Tuesday, November 12, 2019

Financial Scandal in the Vatican: A Historical Perspective on Christian Economic Ethics

In the history of Christian economic thought, theologians, with the exception of Clement of Alexandria, interpreted the biblical story of the rich man who refuses to part with his wealth in order to follow Jesus as meaning that having wealth is itself indicative of the presence of the underlying sin of greed. The dominance of this anti-wealth paradigm only began to give way during the Commercial Revolution in the eleventh and twelfth centuries, when the expansion of trading made it possible for ordinary people to save, and thus hold wealth without any sense of an underlying sin. Hence, Aquinas differed from Aristotle in allowing for moderate profit without the assumption of any underlying greed.

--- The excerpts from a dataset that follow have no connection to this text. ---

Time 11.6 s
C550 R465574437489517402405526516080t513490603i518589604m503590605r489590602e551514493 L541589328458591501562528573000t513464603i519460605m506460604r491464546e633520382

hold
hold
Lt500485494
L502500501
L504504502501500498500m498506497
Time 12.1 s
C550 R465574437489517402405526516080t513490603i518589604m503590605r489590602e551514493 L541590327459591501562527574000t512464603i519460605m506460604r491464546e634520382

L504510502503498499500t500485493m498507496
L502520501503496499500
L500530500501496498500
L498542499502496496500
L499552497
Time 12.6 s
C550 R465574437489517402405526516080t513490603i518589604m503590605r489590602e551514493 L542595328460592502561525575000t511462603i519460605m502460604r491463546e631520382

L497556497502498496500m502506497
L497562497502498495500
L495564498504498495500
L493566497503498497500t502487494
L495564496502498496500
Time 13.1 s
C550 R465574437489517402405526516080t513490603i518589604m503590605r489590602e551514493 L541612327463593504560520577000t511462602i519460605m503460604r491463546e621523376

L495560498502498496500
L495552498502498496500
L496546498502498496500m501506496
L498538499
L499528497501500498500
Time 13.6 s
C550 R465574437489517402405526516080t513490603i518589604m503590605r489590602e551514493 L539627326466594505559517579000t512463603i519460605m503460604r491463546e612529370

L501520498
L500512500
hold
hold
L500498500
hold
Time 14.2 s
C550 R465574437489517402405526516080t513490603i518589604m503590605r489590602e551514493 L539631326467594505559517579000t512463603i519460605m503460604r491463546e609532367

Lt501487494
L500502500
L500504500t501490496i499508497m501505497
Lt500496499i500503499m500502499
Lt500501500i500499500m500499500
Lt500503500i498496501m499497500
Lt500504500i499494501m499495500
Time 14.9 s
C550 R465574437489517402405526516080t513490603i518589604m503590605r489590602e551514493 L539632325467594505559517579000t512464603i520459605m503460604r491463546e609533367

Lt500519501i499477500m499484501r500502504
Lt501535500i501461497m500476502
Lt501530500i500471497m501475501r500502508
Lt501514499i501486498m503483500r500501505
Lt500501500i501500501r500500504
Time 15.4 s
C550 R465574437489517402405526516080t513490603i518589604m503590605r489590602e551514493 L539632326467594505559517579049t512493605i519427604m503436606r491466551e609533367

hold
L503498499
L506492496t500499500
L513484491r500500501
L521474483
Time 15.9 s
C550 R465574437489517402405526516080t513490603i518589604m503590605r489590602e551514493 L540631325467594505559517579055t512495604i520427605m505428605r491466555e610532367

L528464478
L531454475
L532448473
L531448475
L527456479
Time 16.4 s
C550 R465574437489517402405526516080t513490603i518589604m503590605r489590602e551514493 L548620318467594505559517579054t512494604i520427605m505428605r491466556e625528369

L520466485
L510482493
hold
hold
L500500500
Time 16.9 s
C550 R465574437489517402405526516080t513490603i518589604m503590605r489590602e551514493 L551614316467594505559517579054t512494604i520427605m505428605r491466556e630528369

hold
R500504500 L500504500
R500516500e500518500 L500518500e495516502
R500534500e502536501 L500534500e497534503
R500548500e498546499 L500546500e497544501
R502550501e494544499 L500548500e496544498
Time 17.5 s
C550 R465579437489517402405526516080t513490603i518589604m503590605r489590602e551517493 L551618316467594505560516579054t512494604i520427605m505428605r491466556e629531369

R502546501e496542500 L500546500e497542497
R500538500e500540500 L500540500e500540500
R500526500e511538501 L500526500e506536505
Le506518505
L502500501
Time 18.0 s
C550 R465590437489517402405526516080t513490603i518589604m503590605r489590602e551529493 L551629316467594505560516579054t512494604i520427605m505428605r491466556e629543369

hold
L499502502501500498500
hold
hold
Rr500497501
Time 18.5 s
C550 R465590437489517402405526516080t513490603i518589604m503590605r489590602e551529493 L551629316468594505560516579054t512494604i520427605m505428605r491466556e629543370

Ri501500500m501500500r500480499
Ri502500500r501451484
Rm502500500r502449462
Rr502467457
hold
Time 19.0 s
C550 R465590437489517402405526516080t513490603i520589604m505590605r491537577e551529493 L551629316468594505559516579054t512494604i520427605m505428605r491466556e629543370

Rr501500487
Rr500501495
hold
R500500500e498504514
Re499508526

In the Renaissance, theologians generally agreed that the Christian virtues of liberality and munificence could justify even being rich. Even Cosimo de Medici, who made his fortune from the sin of usury (i.e., interest on loans), gained the approval of the Pope in Rome by donating a fraction of the fortune to the Church. Under the dominance of the pro-wealth paradigm, Christians could be wealthy without being assumed to be greedy.[1] As for the Church itself being able to hold wealth, the collective wealth, gained from donations and selling goods, of monasteries in the Middle Ages was the door-opener. It was not as if a greedy individual could be said to exist if a religious organization owned the wealth. Aquinas approved of such wealth, a stance that, with his approval of moderate profit earned (and held as wealth) by individual Christians, began the shift that would result in the hegemony of the pro-wealth paradigm.[2] Unlike individual Christians holding coin without being presumed greedy, monasteries owning substantial wealth could be subject to a critique based on Jesus’ objection to money-changers in the Temple. When I visited a convent in Tucson, Arizona once, a sister rebuffed my request to pick a couple of oranges from the trees behind the building. “We make juice that we sell,” she replied. I had the impression that I had witnessed greed over charity in a religious vocation. Such hypocrisy, enabled by the allowance for collective monastic wealth, rivals Pope Eugene IV’s absolution of Cosimo de Medici, in spite of his fortune having been gained entirely from usury, because he renovated a monastery in Florence. This historical background can help us situate the Vatican’s financial scandal that culminated in five Vatican officials being suspended in 2019.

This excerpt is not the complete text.